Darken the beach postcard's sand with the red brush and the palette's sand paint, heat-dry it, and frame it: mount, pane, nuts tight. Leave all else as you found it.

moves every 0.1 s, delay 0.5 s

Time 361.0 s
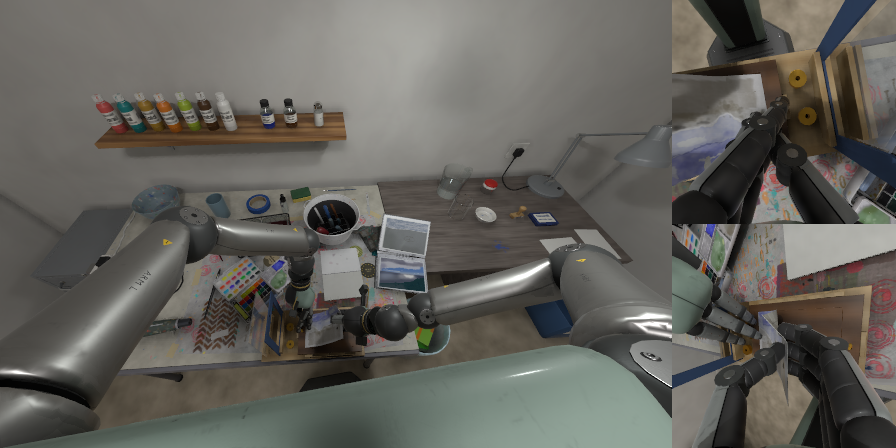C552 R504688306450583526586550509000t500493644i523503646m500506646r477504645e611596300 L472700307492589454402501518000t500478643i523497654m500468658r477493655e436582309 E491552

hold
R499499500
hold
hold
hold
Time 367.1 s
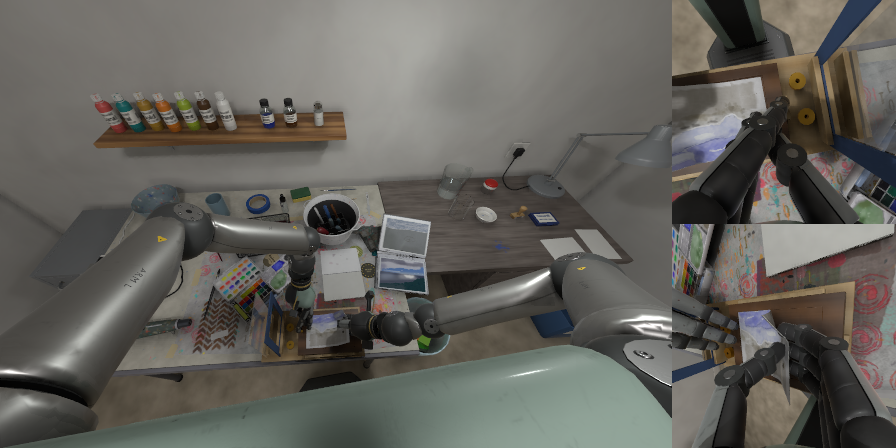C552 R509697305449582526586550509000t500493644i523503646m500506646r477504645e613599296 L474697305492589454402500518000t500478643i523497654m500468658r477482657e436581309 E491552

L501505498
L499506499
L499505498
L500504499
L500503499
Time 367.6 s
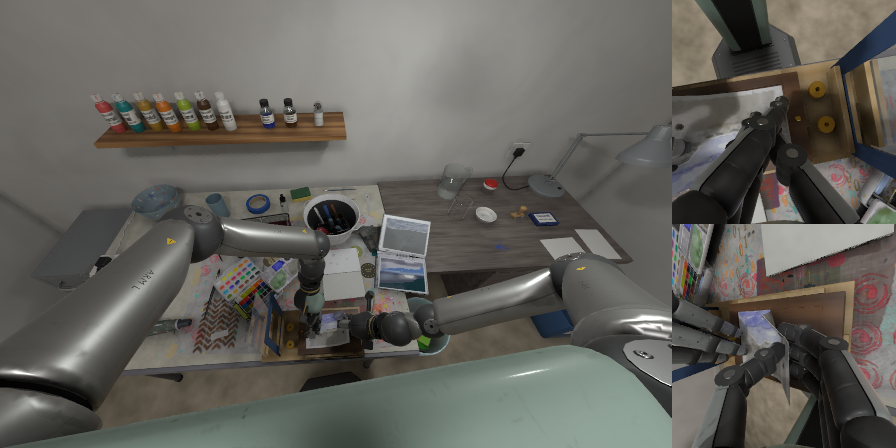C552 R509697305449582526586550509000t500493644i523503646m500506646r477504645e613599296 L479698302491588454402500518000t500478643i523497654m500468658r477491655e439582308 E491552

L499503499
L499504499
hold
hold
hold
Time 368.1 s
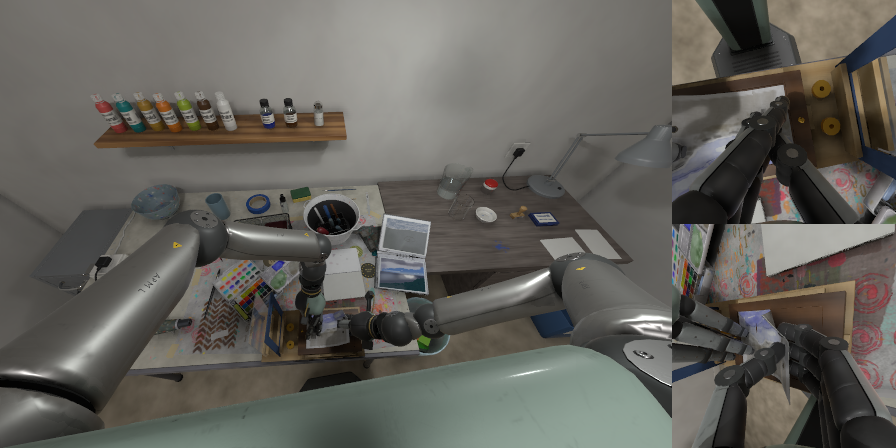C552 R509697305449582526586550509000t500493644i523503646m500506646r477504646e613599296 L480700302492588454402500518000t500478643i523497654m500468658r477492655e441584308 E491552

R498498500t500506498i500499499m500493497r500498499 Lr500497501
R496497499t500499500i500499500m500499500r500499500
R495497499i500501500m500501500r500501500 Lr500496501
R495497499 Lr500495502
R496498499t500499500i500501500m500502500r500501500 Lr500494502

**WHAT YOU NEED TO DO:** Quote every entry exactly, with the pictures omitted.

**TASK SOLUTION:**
Darken the beach postcard's sand with the red brush and the palette's sand paint, heat-dry it, and frame it: mount, pane, nuts tight. Leave all else as you found it.

moves every 0.1 s, delay 0.5 s

Time 361.0 s
C552 R504688306450583526586550509000t500493644i523503646m500506646r477504645e611596300 L472700307492589454402501518000t500478643i523497654m500468658r477493655e436582309 E491552

hold
R499499500
hold
hold
hold
Time 367.1 s
C552 R509697305449582526586550509000t500493644i523503646m500506646r477504645e613599296 L474697305492589454402500518000t500478643i523497654m500468658r477482657e436581309 E491552

L501505498
L499506499
L499505498
L500504499
L500503499
Time 367.6 s
C552 R509697305449582526586550509000t500493644i523503646m500506646r477504645e613599296 L479698302491588454402500518000t500478643i523497654m500468658r477491655e439582308 E491552

L499503499
L499504499
hold
hold
hold
Time 368.1 s
C552 R509697305449582526586550509000t500493644i523503646m500506646r477504646e613599296 L480700302492588454402500518000t500478643i523497654m500468658r477492655e441584308 E491552

R498498500t500506498i500499499m500493497r500498499 Lr500497501
R496497499t500499500i500499500m500499500r500499500
R495497499i500501500m500501500r500501500 Lr500496501
R495497499 Lr500495502
R496498499t500499500i500501500m500502500r500501500 Lr500494502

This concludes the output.